Question:
Suppose that $u(x,t)$ is continuous, together with its first and second partial derivatives; suppose that $u$ and its first partial derivatives are periodic in $x$ of period $1,$ and suppose that $u_{tt}=u_{xx}.$ Prove that $$E(t)=\frac{1}{2}\int_0^1\left(u_t^2(x,t)+u_x^2(x,t)\right)\text{d}x$$ is a constant, independent of $t.$
Here is my solution:
Since $u(x,t)$ and its $t-$partial derivative is continuous, we can differentiate as follows. \begin{equation} \begin{aligned} E'(t)&=\frac{1}{2}\int_0^12u_tu_{tt}+2u_xu_{xt}\text{d}x\\ &=\int_0^1u_tu_{xx}+u_xu_{xt}\text{d}x\\ &=u_xu_t\bigg|^1_0-\int_0^1u_xu_{tx}\text{d}x+u_tu_x\bigg|_0^1-\int_0^1u_tu_{xx}\text{d}x\\ &=-\int_0^1u_xu_{tx}\text{d}x-\int_0^1u_tu_{xx}\text{d}x \end{aligned} \end{equation} Combining the first and third line from the bottom to see that $$E'(t)=0\quad \forall t.$$ And thus $E(t)$ is a constant.
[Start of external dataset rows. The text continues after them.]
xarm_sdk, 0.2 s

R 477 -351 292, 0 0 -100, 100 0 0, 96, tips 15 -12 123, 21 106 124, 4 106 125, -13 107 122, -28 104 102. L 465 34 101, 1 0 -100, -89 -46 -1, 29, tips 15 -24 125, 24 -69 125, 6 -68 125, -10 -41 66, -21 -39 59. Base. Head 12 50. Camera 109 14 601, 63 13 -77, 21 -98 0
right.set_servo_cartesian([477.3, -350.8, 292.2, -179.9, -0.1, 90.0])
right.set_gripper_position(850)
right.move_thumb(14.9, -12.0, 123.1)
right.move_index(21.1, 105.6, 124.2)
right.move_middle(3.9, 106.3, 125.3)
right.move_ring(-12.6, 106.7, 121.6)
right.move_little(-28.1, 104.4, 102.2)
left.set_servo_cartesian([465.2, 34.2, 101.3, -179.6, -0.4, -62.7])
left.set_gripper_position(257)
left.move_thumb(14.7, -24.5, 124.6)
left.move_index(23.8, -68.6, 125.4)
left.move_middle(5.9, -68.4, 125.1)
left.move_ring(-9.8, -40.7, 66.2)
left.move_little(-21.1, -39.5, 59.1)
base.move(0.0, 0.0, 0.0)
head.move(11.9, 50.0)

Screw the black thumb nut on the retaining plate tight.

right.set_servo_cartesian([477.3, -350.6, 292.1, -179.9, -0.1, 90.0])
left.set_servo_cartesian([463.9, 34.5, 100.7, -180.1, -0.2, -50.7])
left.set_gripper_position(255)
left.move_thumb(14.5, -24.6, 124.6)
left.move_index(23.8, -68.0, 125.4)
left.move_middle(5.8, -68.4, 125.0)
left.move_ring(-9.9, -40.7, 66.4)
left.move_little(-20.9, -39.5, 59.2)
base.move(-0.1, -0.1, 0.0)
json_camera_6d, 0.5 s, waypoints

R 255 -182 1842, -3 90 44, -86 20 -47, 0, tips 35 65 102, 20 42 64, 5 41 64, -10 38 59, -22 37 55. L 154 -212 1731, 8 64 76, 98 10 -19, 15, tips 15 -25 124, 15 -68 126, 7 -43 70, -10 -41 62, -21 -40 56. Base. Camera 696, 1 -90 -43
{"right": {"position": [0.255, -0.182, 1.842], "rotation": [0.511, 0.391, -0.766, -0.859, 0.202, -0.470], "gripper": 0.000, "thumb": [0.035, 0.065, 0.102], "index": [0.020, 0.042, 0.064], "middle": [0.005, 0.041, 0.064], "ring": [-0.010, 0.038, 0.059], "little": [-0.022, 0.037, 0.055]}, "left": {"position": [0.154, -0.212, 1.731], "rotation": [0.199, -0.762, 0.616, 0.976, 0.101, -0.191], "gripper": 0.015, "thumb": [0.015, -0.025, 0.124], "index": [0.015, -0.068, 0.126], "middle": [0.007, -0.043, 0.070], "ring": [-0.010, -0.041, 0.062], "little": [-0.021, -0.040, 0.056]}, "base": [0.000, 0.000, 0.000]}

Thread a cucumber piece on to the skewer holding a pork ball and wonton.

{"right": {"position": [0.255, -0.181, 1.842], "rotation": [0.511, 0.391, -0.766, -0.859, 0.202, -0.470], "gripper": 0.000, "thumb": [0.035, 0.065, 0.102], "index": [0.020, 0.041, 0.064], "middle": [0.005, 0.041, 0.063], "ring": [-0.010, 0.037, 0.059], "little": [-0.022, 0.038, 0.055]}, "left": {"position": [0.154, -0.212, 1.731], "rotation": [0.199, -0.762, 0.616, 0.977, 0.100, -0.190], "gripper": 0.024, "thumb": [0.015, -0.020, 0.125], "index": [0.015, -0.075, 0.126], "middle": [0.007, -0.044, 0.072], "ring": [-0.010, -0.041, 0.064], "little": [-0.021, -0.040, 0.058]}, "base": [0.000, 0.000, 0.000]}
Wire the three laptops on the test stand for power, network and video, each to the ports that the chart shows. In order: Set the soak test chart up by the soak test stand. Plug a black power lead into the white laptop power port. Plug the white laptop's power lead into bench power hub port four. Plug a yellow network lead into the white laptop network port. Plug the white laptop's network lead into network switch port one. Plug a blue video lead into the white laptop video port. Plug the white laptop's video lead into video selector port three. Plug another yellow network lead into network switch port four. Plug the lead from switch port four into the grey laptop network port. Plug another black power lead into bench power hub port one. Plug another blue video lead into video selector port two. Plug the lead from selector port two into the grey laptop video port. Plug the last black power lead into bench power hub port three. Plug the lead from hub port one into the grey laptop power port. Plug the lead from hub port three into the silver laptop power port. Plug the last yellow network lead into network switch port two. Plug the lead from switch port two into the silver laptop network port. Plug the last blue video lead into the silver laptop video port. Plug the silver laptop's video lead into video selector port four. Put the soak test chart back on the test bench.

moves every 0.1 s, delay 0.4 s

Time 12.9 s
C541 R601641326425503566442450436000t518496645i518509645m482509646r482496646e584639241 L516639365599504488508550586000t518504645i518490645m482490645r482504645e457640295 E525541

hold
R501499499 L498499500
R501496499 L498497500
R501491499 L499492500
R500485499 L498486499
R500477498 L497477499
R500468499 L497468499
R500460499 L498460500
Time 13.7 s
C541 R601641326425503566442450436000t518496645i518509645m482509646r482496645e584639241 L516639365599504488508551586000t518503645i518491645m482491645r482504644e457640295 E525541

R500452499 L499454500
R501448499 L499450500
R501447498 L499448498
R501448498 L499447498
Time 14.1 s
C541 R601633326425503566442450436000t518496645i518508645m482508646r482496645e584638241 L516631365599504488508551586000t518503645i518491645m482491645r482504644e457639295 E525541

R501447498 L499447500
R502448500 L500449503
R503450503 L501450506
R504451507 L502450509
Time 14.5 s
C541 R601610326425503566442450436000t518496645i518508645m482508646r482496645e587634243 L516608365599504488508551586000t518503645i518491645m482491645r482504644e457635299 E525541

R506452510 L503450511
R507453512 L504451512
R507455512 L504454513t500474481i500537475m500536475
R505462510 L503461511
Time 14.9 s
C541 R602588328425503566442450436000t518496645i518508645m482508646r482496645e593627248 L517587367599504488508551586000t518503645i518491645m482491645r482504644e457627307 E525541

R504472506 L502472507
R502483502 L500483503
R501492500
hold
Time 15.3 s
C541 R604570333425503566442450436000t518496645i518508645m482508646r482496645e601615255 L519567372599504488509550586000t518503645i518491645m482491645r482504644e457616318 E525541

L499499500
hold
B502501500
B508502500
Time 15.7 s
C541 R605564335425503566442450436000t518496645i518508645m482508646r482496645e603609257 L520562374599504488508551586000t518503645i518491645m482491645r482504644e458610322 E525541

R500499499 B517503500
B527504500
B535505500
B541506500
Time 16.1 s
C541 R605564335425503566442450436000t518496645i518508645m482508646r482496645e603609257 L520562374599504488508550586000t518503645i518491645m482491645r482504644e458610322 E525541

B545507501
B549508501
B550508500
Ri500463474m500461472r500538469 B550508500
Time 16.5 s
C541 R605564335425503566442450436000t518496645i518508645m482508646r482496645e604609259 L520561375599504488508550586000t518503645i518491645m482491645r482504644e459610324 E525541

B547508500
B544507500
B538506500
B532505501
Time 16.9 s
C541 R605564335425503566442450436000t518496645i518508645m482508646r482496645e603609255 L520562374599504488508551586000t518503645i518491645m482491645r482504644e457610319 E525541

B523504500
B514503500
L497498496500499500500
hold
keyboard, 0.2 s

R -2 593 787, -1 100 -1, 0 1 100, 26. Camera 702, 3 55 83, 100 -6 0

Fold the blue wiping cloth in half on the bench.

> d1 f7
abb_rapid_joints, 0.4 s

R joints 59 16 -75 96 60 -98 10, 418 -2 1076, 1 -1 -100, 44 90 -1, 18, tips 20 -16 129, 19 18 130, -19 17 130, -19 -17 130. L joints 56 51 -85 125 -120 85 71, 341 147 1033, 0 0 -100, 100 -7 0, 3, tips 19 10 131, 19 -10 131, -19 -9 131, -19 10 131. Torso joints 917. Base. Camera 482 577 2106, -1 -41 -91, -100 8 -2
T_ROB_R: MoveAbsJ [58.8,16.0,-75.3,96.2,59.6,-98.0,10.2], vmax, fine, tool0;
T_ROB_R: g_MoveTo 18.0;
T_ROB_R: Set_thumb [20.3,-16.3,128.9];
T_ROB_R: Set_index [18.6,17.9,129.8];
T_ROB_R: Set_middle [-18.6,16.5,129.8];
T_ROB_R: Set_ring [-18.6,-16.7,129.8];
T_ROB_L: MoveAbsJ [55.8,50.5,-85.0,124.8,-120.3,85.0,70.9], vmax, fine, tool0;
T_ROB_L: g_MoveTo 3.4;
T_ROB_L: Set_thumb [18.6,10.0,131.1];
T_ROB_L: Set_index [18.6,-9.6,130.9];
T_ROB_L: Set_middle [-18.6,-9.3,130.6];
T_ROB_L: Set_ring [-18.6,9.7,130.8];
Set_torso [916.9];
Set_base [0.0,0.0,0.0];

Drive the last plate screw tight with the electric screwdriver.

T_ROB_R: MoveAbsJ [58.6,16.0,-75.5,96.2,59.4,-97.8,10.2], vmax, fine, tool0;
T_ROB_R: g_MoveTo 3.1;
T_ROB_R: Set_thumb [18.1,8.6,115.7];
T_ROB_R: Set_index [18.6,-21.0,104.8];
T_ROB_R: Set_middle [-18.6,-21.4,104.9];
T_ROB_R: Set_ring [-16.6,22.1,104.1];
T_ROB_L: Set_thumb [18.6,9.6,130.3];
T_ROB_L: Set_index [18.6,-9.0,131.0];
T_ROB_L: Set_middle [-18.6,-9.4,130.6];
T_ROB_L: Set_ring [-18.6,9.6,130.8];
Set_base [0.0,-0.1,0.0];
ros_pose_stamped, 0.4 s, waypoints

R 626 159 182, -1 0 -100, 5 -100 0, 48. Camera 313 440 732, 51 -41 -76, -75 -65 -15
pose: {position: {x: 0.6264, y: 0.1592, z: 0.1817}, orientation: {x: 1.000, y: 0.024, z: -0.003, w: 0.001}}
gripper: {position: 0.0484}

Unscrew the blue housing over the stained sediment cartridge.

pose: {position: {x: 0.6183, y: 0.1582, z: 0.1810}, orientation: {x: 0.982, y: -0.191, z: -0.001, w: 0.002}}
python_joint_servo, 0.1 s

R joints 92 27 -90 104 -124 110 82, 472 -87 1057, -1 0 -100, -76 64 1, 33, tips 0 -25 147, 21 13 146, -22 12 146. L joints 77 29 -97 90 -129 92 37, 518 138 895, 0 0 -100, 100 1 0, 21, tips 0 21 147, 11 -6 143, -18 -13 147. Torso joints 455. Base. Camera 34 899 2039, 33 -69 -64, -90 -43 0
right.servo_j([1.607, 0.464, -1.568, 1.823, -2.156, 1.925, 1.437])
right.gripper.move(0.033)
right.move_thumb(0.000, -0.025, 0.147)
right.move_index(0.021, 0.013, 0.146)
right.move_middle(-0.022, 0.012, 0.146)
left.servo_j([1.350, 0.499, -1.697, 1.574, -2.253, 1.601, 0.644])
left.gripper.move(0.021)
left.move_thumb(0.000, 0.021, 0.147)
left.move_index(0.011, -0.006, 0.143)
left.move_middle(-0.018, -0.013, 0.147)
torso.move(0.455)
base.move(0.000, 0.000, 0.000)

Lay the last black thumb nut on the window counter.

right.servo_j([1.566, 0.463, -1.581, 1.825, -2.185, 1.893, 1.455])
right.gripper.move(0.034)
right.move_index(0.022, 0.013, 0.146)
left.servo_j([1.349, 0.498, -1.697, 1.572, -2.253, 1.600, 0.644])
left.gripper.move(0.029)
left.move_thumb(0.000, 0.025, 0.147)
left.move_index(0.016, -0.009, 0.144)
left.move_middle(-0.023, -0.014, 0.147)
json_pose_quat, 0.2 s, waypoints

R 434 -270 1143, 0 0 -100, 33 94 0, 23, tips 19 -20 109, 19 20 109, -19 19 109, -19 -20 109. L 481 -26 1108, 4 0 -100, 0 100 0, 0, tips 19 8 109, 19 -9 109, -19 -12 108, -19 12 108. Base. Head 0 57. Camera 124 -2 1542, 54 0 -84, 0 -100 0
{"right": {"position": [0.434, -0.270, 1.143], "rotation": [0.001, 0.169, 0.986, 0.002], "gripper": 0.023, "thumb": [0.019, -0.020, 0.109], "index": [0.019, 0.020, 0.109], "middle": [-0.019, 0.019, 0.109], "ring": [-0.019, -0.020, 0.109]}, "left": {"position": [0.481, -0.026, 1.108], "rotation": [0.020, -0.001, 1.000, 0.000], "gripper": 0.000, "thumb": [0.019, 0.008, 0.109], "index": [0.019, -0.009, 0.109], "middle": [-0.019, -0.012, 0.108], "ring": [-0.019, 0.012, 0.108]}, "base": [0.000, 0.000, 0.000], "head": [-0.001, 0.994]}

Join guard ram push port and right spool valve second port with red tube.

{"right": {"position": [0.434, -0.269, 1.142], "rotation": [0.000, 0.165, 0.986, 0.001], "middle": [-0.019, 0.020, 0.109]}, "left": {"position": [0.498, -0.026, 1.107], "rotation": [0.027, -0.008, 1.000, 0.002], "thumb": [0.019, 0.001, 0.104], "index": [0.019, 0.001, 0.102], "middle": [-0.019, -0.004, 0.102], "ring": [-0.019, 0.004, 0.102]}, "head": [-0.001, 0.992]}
Then I just realised that I haven't used the periodic condition. Was I wrong somewhere?
You have implicitly used the periodicity conditions to conclude that \begin{equation} \begin{aligned} u_xu_t\bigg|^1_0 = u_tu_x\bigg|_0^1 = 0 \end{aligned} \end{equation} From the second to the third line.